La recente letteratura ha segnalato che in età pediatrica l’infezione può manifestarsi anche con quadri di tipo neurologico (cefalea, convulsioni, encefalopatia) e neuropsichiatrico, in tal caso secondario sia all’infezione da Covid che a disturbi funzionali (tic, disturbi del movimento, distonie, psicosi, ansia, fobie, depressione, mutismo, disturbi della sfera alimentare).

I casi asintomatici sono stati nelle casistiche cinesi dal 4 a oltre il 15%. Riguardo ai sintomi nelle casistiche cinesi, in uno degli studi il 90% dei casi pediatrici aveva sintomi lievi o moderati, il 5% importanti con dispnea, cianosi, ipossia e lo 0,6% ha sviluppato una malattia “critica”, cioè pericolosa per la vita; in un altro studio sui bambini ricoverati sono riportate forme lievi nel 18% dei casi e moderate nell’82% e solo l’1.7% dei casi ha avuto insufficienza respiratoria che ha richiesto terapia intensiva, ed erano bambini con condizioni patologiche gravi preesistenti.

Uno studio uscito sul British Medical Journal, condotto in 138 ospedali britannici, ha concluso che tra tutti i ricoverati per Covid-19 tra il 17 gennaio e il 3 luglio meno dell’1% (651 casi) era rappresentato da soggetti al di sotto di 19 anni e la mortalità (6 casi) ha riguardato solo pazienti già affetti da patologie gravi.

Un altro studio, pubblicato su Lancet Child & Adolescent Health, che ha incluso 582 bambini e adolescenti di età compresa tra 3 giorni e 18 anni di 82 ospedali in 25 Paesi europei dall’1 al 24 aprile, ha rilevato che, sebbene il 62% fosse ricoverato in ospedale, meno di 1 su 10 ha avuto bisogno del trattamento in terapia intensiva, confermando che nei bambini e adolescenti il Covid-19 si presenta generalmente in modo non grave. Il 16%, la maggior parte dei quali testati a causa del contatto ravvicinato con un caso noto, non hanno manifestato alcun sintomo. La mortalità è stata dello 0,69%.

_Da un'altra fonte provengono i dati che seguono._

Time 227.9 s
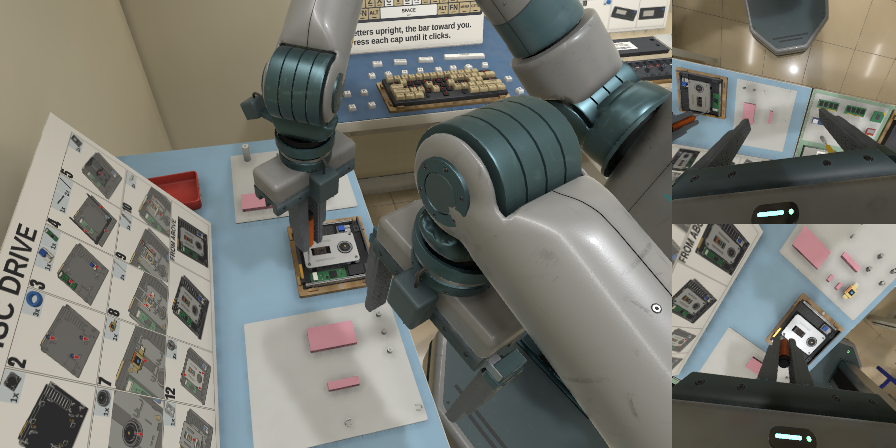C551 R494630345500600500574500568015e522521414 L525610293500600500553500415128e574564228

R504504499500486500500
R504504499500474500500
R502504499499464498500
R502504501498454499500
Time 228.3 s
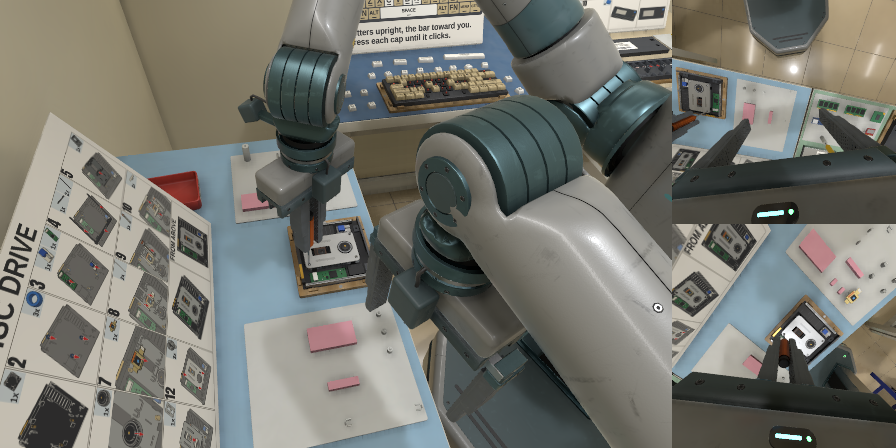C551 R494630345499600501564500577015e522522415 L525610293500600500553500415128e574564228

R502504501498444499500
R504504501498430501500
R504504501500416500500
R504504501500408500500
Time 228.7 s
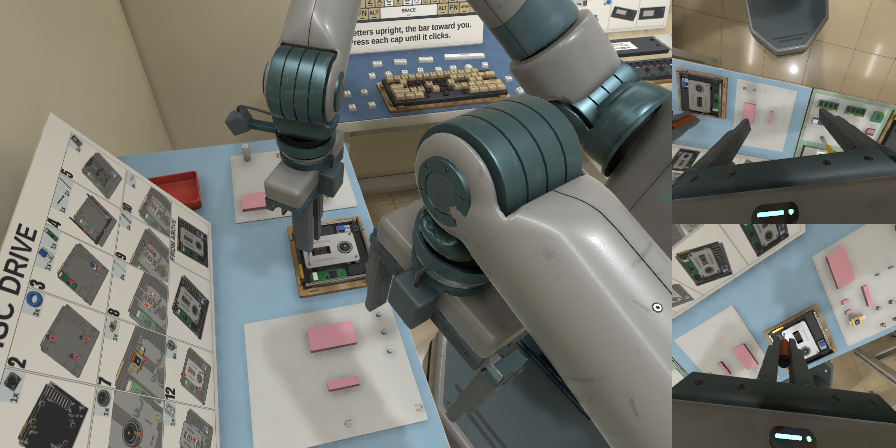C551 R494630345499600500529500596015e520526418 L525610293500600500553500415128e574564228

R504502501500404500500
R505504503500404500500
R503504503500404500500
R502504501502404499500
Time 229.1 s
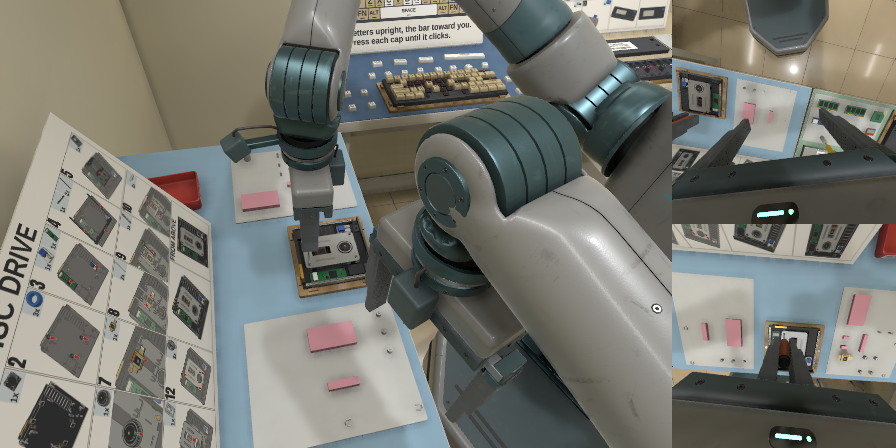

Uno studio americano pubblicato su JAMA network open conferma che nella fascia da 0 a 19 anni il Covid-19 è meno frequente e ha un decorso clinico più favorevole. Nello studio, confrontando 315 bambini con Covid-19 esaminati tra il 25 marzo e il 15 maggio e 1.402 bambini con influenza stagionale diagnosticati tra il 1° ottobre 2019 e il 6 giugno 2020, sono emersi sintomi del tutto sovrapponibili, tassi di ospedalizzazione simili (17% nei pazienti Covid, contro il 21% nei pazienti con influenza) percentuali simili di ammissione alle unità di cure intensive (6% nei pazienti Covid, contro il 7% nei pazienti con influenza) e di ricorso alla ventilazione meccanica (3% vs 2%), nessun decesso.

Uno studio statunitense su 46 pazienti ricoverati in ospedale di età compresa tra 1 mese e 21 anni, pubblicato sul Journal of Pediatrics, riporta, in controtendenza, una più alta probabilità di sviluppare malattia grave nei bambini con Covid-19 di quella generalmente mostrata: su 67 pazienti esaminati, tra il 15 marzo e il 13 aprile, il 31,3% è stato gestito in maniera ambulatoriale, mentre il 72% dei 46 pazienti ammessi in ospedale è stato ricoverato nell’unità di pediatria generale e il 28% nell’unità di terapia intensiva pediatrica, in particolare quelli che avevano alti livelli di proteina C reattiva, procalcitonina e peptide natriuretico cerebrale, conta piastrinica bassa e (anche se il dato non ha significatività statistica) malattie di base come obesità e asma grave.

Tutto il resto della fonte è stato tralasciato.